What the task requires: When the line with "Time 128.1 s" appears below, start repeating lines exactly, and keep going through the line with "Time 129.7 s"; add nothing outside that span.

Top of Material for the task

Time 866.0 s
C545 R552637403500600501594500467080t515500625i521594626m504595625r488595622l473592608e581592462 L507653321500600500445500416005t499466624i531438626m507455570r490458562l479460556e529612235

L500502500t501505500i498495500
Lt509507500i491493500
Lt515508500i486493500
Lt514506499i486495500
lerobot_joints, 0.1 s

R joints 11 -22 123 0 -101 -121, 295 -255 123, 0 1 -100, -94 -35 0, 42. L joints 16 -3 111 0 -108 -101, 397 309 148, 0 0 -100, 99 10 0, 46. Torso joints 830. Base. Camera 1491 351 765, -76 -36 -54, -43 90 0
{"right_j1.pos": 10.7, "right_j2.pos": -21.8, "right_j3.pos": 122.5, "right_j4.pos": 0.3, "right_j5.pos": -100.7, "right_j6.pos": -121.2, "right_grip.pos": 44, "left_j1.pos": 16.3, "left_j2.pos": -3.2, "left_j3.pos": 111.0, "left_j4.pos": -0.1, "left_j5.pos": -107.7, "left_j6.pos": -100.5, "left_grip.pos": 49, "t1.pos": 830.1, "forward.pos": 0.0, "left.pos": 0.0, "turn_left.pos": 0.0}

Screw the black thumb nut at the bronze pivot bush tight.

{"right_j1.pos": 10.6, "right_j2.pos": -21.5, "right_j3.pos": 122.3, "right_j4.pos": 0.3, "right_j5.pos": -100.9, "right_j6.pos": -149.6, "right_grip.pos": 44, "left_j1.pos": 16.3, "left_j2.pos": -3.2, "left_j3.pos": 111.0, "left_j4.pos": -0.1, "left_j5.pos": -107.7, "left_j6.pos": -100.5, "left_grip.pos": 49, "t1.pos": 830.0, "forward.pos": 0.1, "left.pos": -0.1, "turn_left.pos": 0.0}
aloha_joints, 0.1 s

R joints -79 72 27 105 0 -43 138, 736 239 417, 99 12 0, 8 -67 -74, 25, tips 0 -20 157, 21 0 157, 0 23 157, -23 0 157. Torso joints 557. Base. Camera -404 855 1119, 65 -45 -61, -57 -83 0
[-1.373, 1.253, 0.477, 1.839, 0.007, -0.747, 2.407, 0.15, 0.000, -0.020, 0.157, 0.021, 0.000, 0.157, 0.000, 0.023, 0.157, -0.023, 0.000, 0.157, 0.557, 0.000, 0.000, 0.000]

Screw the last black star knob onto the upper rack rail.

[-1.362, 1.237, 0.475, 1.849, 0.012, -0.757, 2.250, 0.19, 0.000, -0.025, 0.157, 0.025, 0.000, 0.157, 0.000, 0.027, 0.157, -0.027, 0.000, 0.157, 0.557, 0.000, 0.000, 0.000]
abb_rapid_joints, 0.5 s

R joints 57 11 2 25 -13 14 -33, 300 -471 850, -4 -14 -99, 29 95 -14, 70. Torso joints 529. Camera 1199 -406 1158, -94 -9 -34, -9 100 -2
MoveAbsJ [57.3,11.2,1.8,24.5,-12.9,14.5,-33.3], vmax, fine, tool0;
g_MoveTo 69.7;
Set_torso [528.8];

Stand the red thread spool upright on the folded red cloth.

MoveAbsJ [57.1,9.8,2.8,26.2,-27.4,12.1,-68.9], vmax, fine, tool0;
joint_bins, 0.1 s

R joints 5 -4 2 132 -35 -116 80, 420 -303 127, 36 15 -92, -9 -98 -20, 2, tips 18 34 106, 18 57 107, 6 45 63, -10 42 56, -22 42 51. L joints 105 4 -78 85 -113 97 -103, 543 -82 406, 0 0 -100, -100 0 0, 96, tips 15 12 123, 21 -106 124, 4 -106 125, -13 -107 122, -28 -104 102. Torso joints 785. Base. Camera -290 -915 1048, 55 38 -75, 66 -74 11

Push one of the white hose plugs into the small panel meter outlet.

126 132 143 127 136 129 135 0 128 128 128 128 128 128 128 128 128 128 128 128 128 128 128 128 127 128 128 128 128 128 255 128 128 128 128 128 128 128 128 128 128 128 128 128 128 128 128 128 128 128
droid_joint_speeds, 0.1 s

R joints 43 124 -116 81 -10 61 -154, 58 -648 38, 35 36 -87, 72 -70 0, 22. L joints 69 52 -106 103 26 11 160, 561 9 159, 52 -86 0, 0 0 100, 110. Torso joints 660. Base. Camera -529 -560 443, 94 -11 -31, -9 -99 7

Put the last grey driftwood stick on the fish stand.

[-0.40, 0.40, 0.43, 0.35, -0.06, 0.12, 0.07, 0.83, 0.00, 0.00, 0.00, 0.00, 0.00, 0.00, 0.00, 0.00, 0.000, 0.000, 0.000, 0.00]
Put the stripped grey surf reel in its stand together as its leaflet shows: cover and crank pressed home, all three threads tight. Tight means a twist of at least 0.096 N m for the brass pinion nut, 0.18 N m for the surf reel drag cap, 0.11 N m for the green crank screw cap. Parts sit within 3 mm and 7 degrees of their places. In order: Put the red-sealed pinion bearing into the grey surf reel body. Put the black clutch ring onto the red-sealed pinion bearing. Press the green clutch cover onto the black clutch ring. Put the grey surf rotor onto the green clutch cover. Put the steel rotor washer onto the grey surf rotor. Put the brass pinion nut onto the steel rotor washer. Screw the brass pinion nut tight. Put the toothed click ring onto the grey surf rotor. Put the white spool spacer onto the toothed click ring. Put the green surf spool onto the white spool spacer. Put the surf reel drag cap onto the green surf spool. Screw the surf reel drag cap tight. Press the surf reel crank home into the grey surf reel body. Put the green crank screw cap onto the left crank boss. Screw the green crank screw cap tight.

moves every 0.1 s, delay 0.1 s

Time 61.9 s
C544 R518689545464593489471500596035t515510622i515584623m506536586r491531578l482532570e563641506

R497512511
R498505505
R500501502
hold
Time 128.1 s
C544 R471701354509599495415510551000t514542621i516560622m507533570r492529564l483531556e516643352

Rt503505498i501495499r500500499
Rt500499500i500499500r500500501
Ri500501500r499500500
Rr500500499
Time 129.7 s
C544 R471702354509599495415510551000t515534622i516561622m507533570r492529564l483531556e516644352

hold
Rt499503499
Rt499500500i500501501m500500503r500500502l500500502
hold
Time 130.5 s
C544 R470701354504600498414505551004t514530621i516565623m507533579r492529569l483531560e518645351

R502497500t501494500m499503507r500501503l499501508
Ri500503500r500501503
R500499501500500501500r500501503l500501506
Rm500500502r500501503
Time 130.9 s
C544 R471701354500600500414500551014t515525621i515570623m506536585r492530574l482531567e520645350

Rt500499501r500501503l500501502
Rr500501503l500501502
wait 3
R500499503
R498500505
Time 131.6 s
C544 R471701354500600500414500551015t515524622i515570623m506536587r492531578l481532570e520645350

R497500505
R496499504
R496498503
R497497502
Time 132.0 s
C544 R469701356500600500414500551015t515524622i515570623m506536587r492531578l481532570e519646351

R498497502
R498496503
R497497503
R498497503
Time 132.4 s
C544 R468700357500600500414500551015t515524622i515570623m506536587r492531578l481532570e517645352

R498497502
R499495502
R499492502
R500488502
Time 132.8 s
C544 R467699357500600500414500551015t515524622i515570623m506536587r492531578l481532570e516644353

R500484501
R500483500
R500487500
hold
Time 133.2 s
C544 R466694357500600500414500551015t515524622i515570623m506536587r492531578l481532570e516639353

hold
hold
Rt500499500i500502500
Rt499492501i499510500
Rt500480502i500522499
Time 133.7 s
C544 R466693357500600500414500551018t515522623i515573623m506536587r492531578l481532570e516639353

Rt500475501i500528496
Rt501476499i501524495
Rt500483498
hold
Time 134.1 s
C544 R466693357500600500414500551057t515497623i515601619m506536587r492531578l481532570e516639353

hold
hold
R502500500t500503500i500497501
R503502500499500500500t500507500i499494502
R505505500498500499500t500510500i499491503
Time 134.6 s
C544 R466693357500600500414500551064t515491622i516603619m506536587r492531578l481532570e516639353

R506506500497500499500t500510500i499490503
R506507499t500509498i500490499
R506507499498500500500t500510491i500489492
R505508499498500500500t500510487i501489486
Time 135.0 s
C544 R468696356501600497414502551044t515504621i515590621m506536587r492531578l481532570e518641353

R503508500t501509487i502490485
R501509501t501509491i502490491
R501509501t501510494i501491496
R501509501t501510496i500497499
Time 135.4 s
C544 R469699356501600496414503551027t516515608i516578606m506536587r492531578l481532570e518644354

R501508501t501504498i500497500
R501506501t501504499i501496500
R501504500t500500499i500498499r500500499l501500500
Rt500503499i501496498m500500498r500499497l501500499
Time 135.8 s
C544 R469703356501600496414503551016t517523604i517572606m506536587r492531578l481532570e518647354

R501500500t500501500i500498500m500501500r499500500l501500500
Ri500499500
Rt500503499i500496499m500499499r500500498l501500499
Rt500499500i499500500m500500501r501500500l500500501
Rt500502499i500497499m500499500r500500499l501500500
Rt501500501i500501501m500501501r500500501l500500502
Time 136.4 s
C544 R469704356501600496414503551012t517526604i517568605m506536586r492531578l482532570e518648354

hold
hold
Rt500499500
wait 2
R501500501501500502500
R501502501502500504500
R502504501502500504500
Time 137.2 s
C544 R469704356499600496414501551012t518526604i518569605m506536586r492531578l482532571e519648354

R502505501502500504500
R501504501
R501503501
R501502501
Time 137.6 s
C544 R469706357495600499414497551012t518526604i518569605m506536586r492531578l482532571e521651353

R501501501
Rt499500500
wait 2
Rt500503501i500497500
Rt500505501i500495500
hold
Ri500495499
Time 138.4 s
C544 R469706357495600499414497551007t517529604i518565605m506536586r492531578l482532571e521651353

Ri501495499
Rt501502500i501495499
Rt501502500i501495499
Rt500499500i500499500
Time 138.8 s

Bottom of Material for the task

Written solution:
Time 128.1 s
C544 R471701354509599495415510551000t514542621i516560622m507533570r492529564l483531556e516643352

Rt503505498i501495499r500500499
Rt500499500i500499500r500500501
Ri500501500r499500500
Rr500500499
Time 129.7 s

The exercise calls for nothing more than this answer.